I'm trying to convert a file System.Web.WebPages.Razor.dll.refresh from ASCII to UTF-16LE. When I run the file -i command on other refresh files in the directory, I get something like:

System.Web.Optimization.dll.refresh: text/plain; charset=utf-16le

And when I run it on my target file I get:

System.Web.WebPages.Razor.dll.refresh: text/plain; charset=us-ascii

I think this encoding difference is causing an error in my build pipeline, so I'm trying to convert this ASCII file to UTF-16LE so it's like the other refresh files. However, iconv doesn't seem to be giving me the output I'm looking for.

My command:

iconv -f US-ASCII -t UTF-16LE "System.Web.WebPages.Razor.dll.refresh" > "System.Web.WebPages.Razor.dll.refresh.new" && mv -f "System.Web.WebPages.Razor.dll.refresh.new" "System.Web.WebPages.Razor.dll.refresh"

There are two issues with the output.

1) It spaces the file out (i.e. from this to t h i s).

2) When I run file -i on this new file, I get the following output:

System.Web.WebPages.Razor.dll.refresh: application/octet-stream; charset=binary

Why am I getting this binary output, and why is it spacing out the text? Is there a better way to convert this file to the proper encoding?

Ben Bynum
  • 318
  • 2
  • 10
  • 1
    If you're looking at a UTF-16 encoded file in something that expects a one-byte code unit instead of it's 2-byte units, yeah, you're going to get funny results. – Shawn Aug 19 '19 at 18:55

1 Answers1

2

file is showing your new file as binary data because it relies on a leading Byte Order Mark to tell if the contents are encoded in UTF-16. When you specify the endianness, iconv will leave out the BOM:

$ iconv -f us-ascii -t utf16le <<<test | xxd
00000000: 7400 6500 7300 7400 0a00                 t.e.s.t...

However, if you let it use the native endianness (Which on typical modern hardware is going to be LE 99% of the time):

$ iconv -f us-ascii -t utf16 <<<test | xxd
00000000: fffe 7400 6500 7300 7400 0a00            ..t.e.s.t...

the mark is there, and file -i will report it as foo.txt: text/plain; charset=utf-16le.

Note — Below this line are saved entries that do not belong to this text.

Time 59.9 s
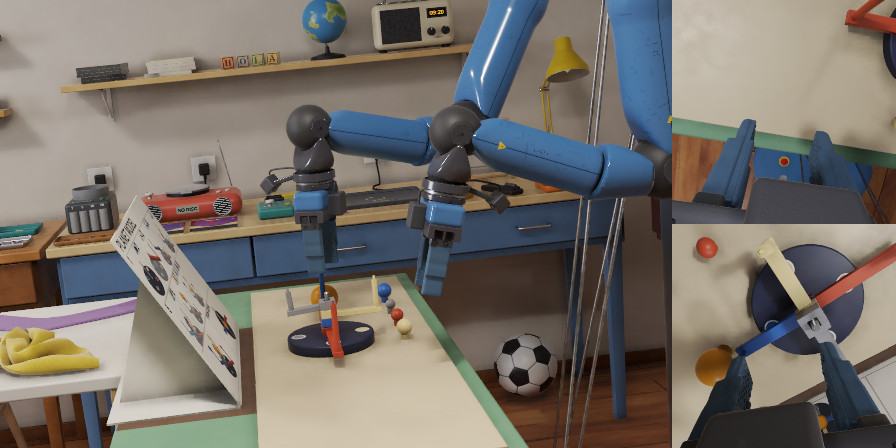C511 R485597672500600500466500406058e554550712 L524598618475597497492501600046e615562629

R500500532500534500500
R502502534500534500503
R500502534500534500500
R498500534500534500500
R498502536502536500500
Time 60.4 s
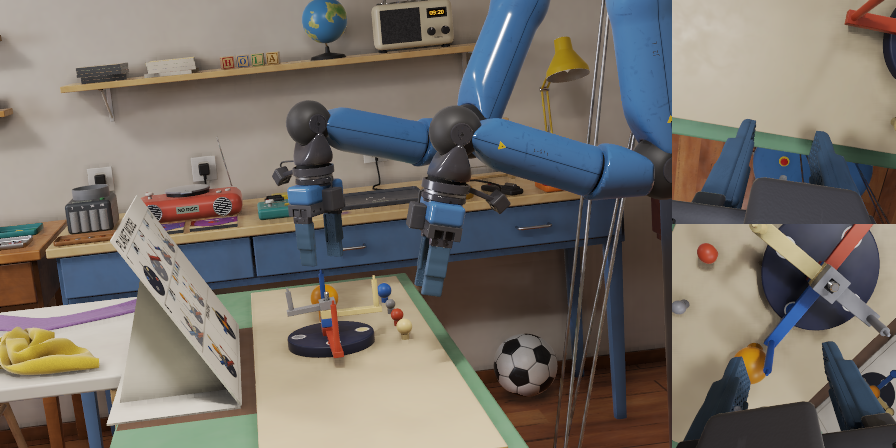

I'm not aware of a way to force iconv to always add the BOM with an explicit UTF-16 endianness. Instead, here's a perl one-liner that will convert to explicit UTF-16LE and add the BOM:

perl -0777 -pe 'BEGIN{binmode STDOUT,":encoding(utf16le)"; print "\x{FEFF}"}' in.txt > out.txt

Or alternatively using printf to print the LE-encoded BOM and iconv for the rest:

(printf "\xFF\xFE"; iconv -f us-ascii -t utf-16le in.txt) > out.txt
Shawn
  • 47,241
  • 3
  • 26
  • 60